Now that you have been diagnosed with both frontotemporal dementia and aphasia...I do believe your life will become much more peaceful.  At least I pray that's the case.  All your money which you may or may not still actually have "now"...that will determine the quality of care you receive wherever you have landed to live for the rest of your life.  I hope your beloved son and family of origin will make sure you are treated consistently with dignity and respect.  You, sadly, are in the throws of remembering less, forgetting more, and eventually losing your ability to communicate altogether.  Will these folks still love you and care for you when you are no longer capable of making $$$ to make their own lives easier?  We'll see.  I hope they each do the right thing.  I feel the love they expressed for you during the documentary was genuine.  Let's hope there are hands and feet to accompany those intentions because God knows...you need every bit of right help you can get right now.

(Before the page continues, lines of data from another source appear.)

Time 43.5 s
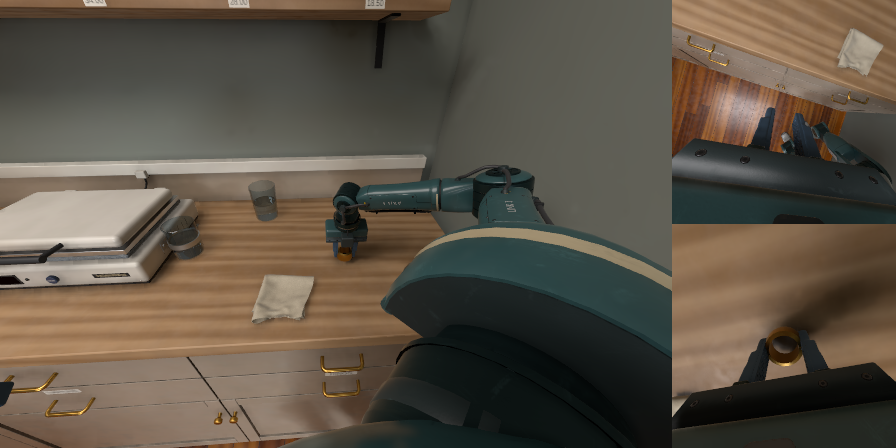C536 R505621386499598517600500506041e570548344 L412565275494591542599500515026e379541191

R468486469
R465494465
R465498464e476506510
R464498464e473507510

Thank you for inspiring so many others to think about the quality of their own lives and relationships after watching Where is Wendy Williams?  There are SO many lessons your documentary presented for every single one of us from our shared human family.  We can't ever take our own health for granted be it physically, mentally, spiritually, and/or socially speaking.  We can't hang with the dogs and expect not to catch fleas.  We have to do what's right every single day because anything other than that is wrong.  Alcohol and drug use/abuse is never without adverse consequences attached.  We have to face reality rather than deny it.  Love doesn't cost a thing.  We need to love people and use things, not use people and love things.  I could go on but you get my point....

I am making your documentary required viewing for certain of my clients.  In spite of all the chatter which says it should have never been aired by Lifetime blah blah blah....I believe it serves as an important gift to each of us in the helps profession.  We can learn by one another's experiences, just as Mark Laita's valuable work does with his Youtube series "Soft White Underbelly".  We all reside in the underbelly of life when we become most comfortable there.  It's never too late to change our direction and our path.  The changes you are experiencing now with your most recent diagnoses may be just what was needed to save your life rather than end it.

Your narrative has taught us a lot Wendy;  I pray only peace for you in your future...and thank you for everything your life thus far has illuminated for us.